Deyama-san se penche, le buste raide, et écarte légèrement les rabats. Le dragon apparaît dans la lumière des lustres. De sa crinière verte et jaune, dépasse la plume coupée. La femme t’adresse un imperceptible sourire :
— Vous vous êtes montrée digne de votre réputation.
— Je n’ai fait que mon humble travail.
Deyama-san fait un signe sec de la main. La surface inégale du carton glisse entre tes doigts tandis que le majordome te l’enlève et l’emporte. Tu le suis des yeux tandis qu’il disparaît dans le couloir. Ta cliente reprend :
— Je recommanderai vos services.
— C’est trop d’honneur.
Tu t’inclines de nouveau profondément.

Lorsque tu rentres à ton appartement, le calme nocturne s’est étendu sur la ville. Tu as fait un détour par Teramachi mais pour une fois la marche n’a pas réussi à te calmer. Tu es en proie à un doute lancinant. As-tu pris la bonne décision ? Y en a-t-il seulement une lorsqu’il faut choisir entre la loi et le bien ? En attendant l’ascenseur, tu pianotes fébrilement sur le mur de marbre ; tu sens que tu ne dormiras pas la nuit prochaine. Une fois montée dans la cabine, tu fais les cent pas dans l’espace réduit. Tu as tourné et retourné la situation dans ton esprit jusqu’au vertige. Les diodes des étages s’allument à tour de rôle, lentement, si lentement. Le sang qui te bat dans les tempes résonne comme un tambour.

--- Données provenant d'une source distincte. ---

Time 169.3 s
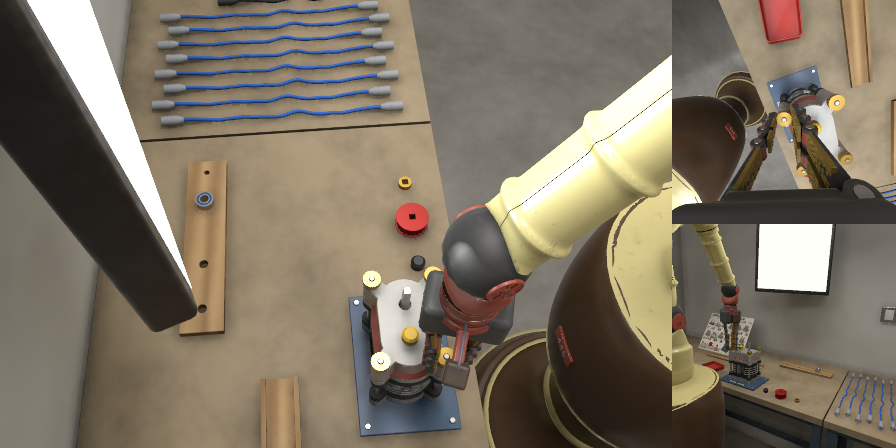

La porte de l’appartement scanne tes ondes cérébrales puis coulisse en silence. Tu retires tes chaussures et tu prends pied sur le tatami. Déboulant du salon, le petit dragon contourne le chat Replik toujours figé, s’enroule autour de ta jambe puis se love autour de ton cou. Tu flattes sa crinière de plumes et il roucoule de plaisir. Tu t’avances jusqu’à la baie vitrée et tu contemples machinalement le panorama de la ville illuminée. Hayashi-san a fait un travail remarquable en un temps record. Deyama-san n’a pas vu la différence. « Ramener un petit dragon vert et jaune. » disait le contrat. Techniquement, tu l’as rempli. Techniquement. Y avait-il un moyen de concilier le respect du règlement et l’éthique ? Un moyen que tu n’as pas su voir ?

— J’ai menti pour toi, Dragon-san...
Comme en réponse, le petit animal colle sa tête tiède contre ta joue.